La propia artista reconoce esta dimensión: “El vaso está presente desde el nacimiento hasta la muerte. Nacemos a través de un vaso y lo abandonamos en un vaso. Creo que es por eso que la idea de encarnación, y la representación de un individuo, ha sido tan conmovedora cuando se piensa y se aprecia la vasija como un objeto universal” [3].
Esta universalidad es quizá la clave para entender el poder de la obra de Odundo. En un mundo fragmentado y dividido, nos recuerda nuestra humanidad común, nuestra pertenencia a la gran familia de los creadores de objetos, desde los primeros alfareros de la prehistoria hasta hoy. Nos inscribe en una continuidad temporal que trasciende fronteras e identidades particulares.
¿No es esa la misión última del arte? ¿Hacernos sentir, más allá de las diferencias superficiales, lo que nos une profundamente? Los jarrones de Odundo, con su elegancia silenciosa, lo logran mejor que muchos discursos. Son a la vez profundamente anclados en tradiciones específicas y decididamente universales, como si la artista hubiera logrado la cuadratura del círculo.

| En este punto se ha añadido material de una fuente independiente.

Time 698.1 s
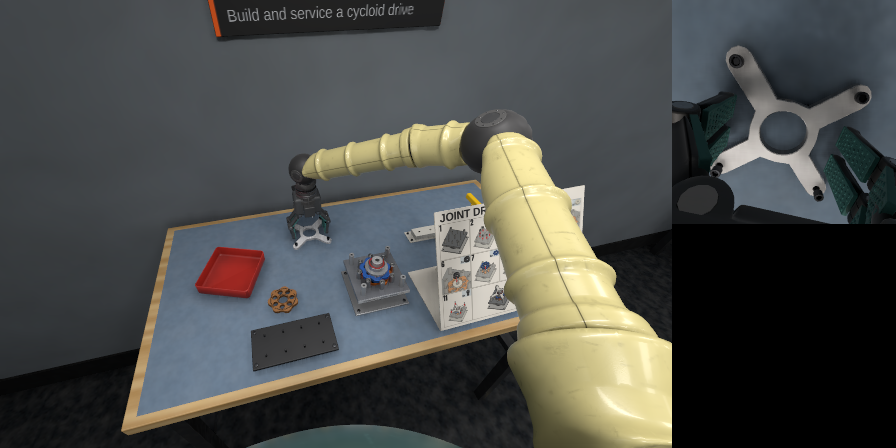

Entonces sí, panda de snobs, podéis seguir maravillándoos ante el último artista conceptual de moda que expone su ropa interior sucia en una galería de moda. Mientras tanto, Magdalene Odundo, en su taller del Surrey, seguirá moldeando la arcilla con la paciencia y la sabiduría de una artista que ha comprendido lo esencial: el arte verdadero no busca impresionar, sino conmover. No quiere ser comprendido intelectualmente, sino sentido visceralmente.
Sus jarrones nos hablan sin palabras, nos tocan sin contacto, nos emocionan sin artificios. En su aparente simplicidad se esconde una complejidad infinita, como en esos kōans zen que burlan la lógica para alcanzar directamente la intuición. Nos invitan a ralentizar, a observar, a sentir. A estar plenamente presentes. En este mundo de ruido y furia, ¿no es este el mejor de los regalos?
- Stephanie Connell, “Destacado de artista: La obra de Dame Magdalene Odundo”, Doerr Valuations, 2024.
- Merce Cunningham, “Espacio, tiempo y danza”, Transformation, 1952, vol. 1, no. 3.
- Beth Williamson, “Reseña de Magdalene Odundo – Thomas Dane Gallery”, Studio International, 2024.
- Emmanuel Cooper, “Magdalene Odundo: Una exposición retrospectiva”, Crafts Council, Londres, 1992.